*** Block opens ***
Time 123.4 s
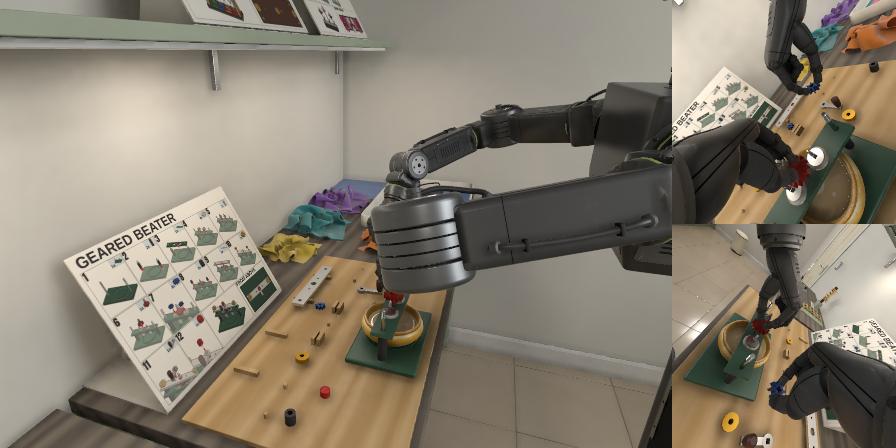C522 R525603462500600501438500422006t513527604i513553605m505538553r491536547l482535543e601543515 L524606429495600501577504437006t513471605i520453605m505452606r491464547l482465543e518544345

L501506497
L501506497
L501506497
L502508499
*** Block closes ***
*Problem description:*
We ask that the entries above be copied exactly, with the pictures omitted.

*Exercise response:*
Time 123.4 s
C522 R525603462500600501438500422006t513527604i513553605m505538553r491536547l482535543e601543515 L524606429495600501577504437006t513471605i520453605m505452606r491464547l482465543e518544345

L501506497
L501506497
L501506497
L502508499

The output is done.